Nel 1942 Miró tornò a Barcellona. Fino al 1944 si dedicò a lavori su carta nei quali le conquiste delle Costellazioni vengono sfruttate con più leggera gaiezza, e il tema della Donna, uccello, stella prevale durante questo periodo. Nel 1944, Miró si interessò di nuovo alla litografia e cominciò a collaborare col ceramista Artigas. Tre anni dopo si recò negli Stati Uniti per eseguire un dipinto murale destinato a un albergo di Cincinnati; nel 1950 l’Università di Harvard gli commissionò un’altra opera. Lo stile di Miró si adattò facilmente al monumentale, e tale esperienza incitò l’artista, un po’ più tardi, a dipingere in grande formato. Nei quadri di cavalletto, l’arabesco viene fortemente sollecitato, ed i suoi rapporti con lo spazio pittorico vengono modificati dal ruolo della chiazza, di colore, secondo il capriccio di un’invenzione feconda. Così, nel 1949-50, «dipinti lenti» e «dipinti spontanei» si alternano. I primi costituiscono una serie compiuta quanto quella delle Costellazioni.

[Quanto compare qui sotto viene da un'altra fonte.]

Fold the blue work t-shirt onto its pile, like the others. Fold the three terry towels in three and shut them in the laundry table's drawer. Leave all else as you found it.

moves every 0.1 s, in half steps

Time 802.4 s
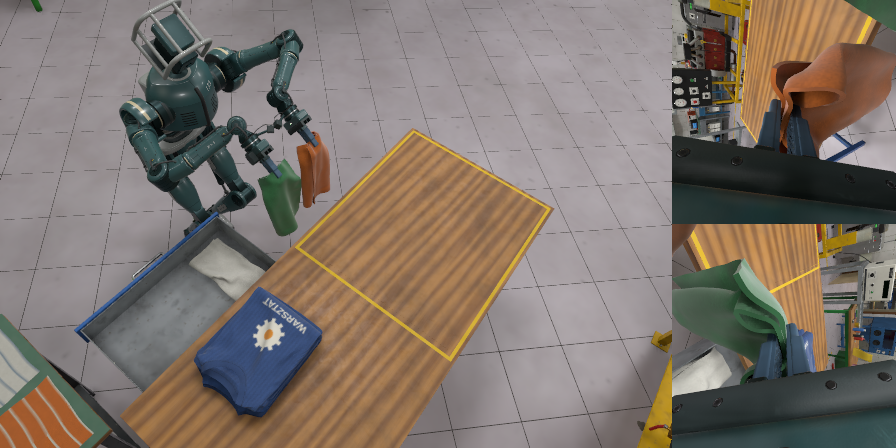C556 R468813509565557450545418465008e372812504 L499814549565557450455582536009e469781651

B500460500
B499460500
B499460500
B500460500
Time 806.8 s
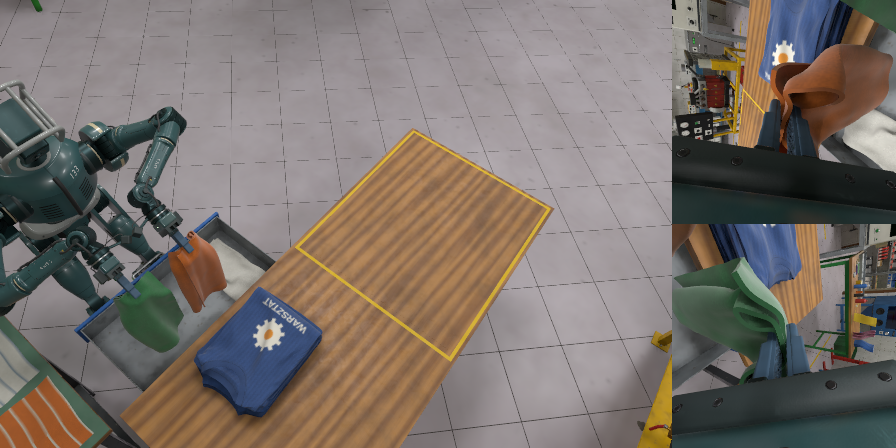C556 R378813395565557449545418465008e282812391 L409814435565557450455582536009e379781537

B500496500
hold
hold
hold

La cura di Miró per il disegno, per la qualità tattile e cromatica degli sfondi, e per il bilanciato equilibrio di questi due elementi, si dispiega soltanto su formati più vasti e secondo un ritmo più ampio (Personaggi
nel buio, 1950: New York, coll. priv.). I secondi, tutti a chiazze e schizzi, in materiali diversi, attestano fini liberatori e preannunciano alcuni lavori dal 1952 e 1954, nei quali concrezioni granulose e tracciati opachi si accompagnano a un grafismo più grezzo, quasi rustico. Questa semplificazione dei mezzi, in cerca di un’espressione nel contempo brutale e raffinata, trova compimento nell’opera ceramica eseguita con Artigas dal 1954 al 1959, nonché nei pannelli murali nel medesimo materiale per l’Unesco a Parigi (1958) e per Harvard (1960). Per converso, salvo periodici ritorni a schemi precedenti, dal 1960 i dipinti si caratterizzano per una nuova investigazione dello spazio immenso, spesso monocromo, appena animato dal movimento del pennello o da qualche incidente simbolico.

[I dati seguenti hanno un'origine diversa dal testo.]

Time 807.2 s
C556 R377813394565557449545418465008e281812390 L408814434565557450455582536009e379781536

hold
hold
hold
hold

Miró ha saputo talvolta conciliare felicemente le ricerche contemporanee (tachisme, espressione dello spazio totale, distruzione del supporto) con la sua scrittura personale (il Sorriso della stella all’albero gemello
della pianura: coll. priv.); ma la sua grazia nativa e la perfezione del mestiere si ritrovano più spesso nei piccoli formati (studi di Testa, 1974, ove dominano i neri, riccamente utilizzati). La ceramica impegna sempre molto l’artista, e così pure la scultura (marmo e bronzi dipinti: Labirinto, 1968: Saint-Paul-de-Vence, Fondazione Maeght). Due volte ha fornito scene per il balletto: nel 1926, Balletto russo, Romeo e Giulietta, in collaborazione con Max Ernst; nel 1932, Giochi di bambini, di Léonide Massine.
È pure autore di cartoni per arazzi, e la sua opera incisa (acqueforti, legni, litografie) è stata esposta nel 1974 al mam di Parigi, completando così l’importante retrospettiva del Grand Palais. L’arte di Miró presenta una fecondità ed una varietà rare, entro un partito di irriducibile originalità. La libertà interpretativa, unita a quel bisogno costante di fonti nuove che, dopo Montroig, ne alimenta l’opera (lavoro come un giardiniere», confidò nel 1959), fa della sua camera una delle più esemplari dell’arte moderna. Una Fondazione Miró, la cui sede fu costruita dall’architetto Luis Sert, progettista della Fondazione Maeght a Saint-Paul-de-Vence, si trova a Montjuich, presso Barcellona; raccoglie oltre cento tele donate dall’artista e il complesso delle sue litografie e sculture. Miró è rappresentato in tutti i grandi musei e coll. priv. d’Europa e degli Stati Uniti.